É a partir da memória dos espaços quotidianamente habitados, como sejam a casa ou o atelier, e das tensões criadas pela familiaridade aparente dos objectos neles contidos e que apenas casual e transitoriamente são tocados, que José Pedro Croft realiza uma série de esculturas com objectos acoplados em 1993. Esta obra foi uma das duas exibidas por ocasião da sua exposição monográfica realizada em 1994 pelo CAM, a partir da qual passou a integrar a colecção.

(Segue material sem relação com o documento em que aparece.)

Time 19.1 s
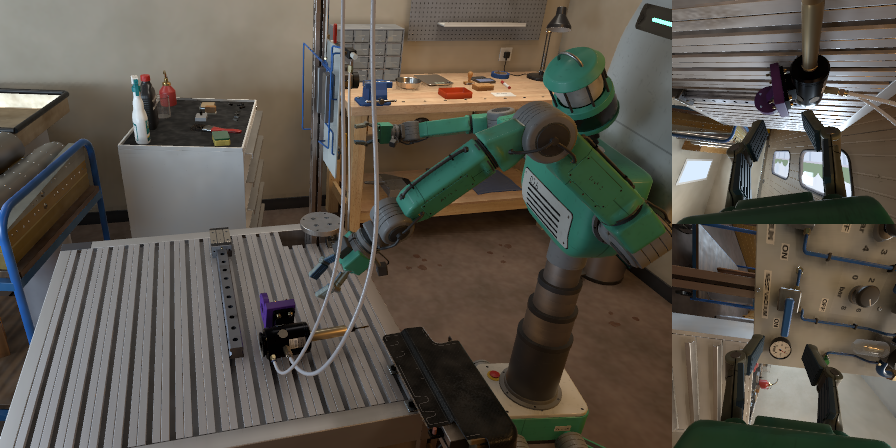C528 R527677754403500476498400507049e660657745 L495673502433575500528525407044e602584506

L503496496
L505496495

Nesta esfera branca de gesso sobre mesa de madeira inclinada, Croft preconiza, em conformidade geracional, uma crítica à ideia de monumento, categoria fundamental da tradição escultórica ocidental. Obedecendo a uma lógica compósita convencional, em que o pedestal (entenda-se a mesa como corpo/base/coluna de sustentação) suporta, eleva e nobilita a matéria esculpida (o gesso marcado pelo gesto ritmado da modelagem), a obra, no entanto, subverte a lógica gravitacional do conjunto, ao evocar a iminência da queda.
Suspenso que se encontra o frágil equilíbrio das forças direccionais dos corpos justapostos, em dramática competição espacial, o desmoronamento é inevitável. Cristalizando o momento prévio ao encontro da escultura com o chão, a obra contém o desejo desse encontro no anúncio inquieto da previsibilidade da queda. Fortemente arquitectónica, a peça sustenta provisórias relações de espaço, na fronteira projectada em luz e sombra na parede e questiona, na encenação da sua economia binária, o sentido da instalação. Contentor e conteúdo, os seus elementos negam e confirmam a qualidade escultórica dos próprios materiais. As suas características duais (orgânico e inorgânico, expressivo e inexpressivo, claro e escuro, velho e novo, figurativo e abstracto ou trivial e aurático) constituem paradoxos estruturais que harmonizam e ordenam a sua presença.
A eficácia minimal da esfera branca, depósito reflector de matéria lumínica, traduz-se na percepção de um tempo e de um espaço de envolvimento protegido, numa experiência emocional silenciosa e ritual. Sem retorno à extrema estranheza da experiência do fúnebre (característica em obras de Croft da década de 80), assiste-lhe uma austera sacralidade monumental.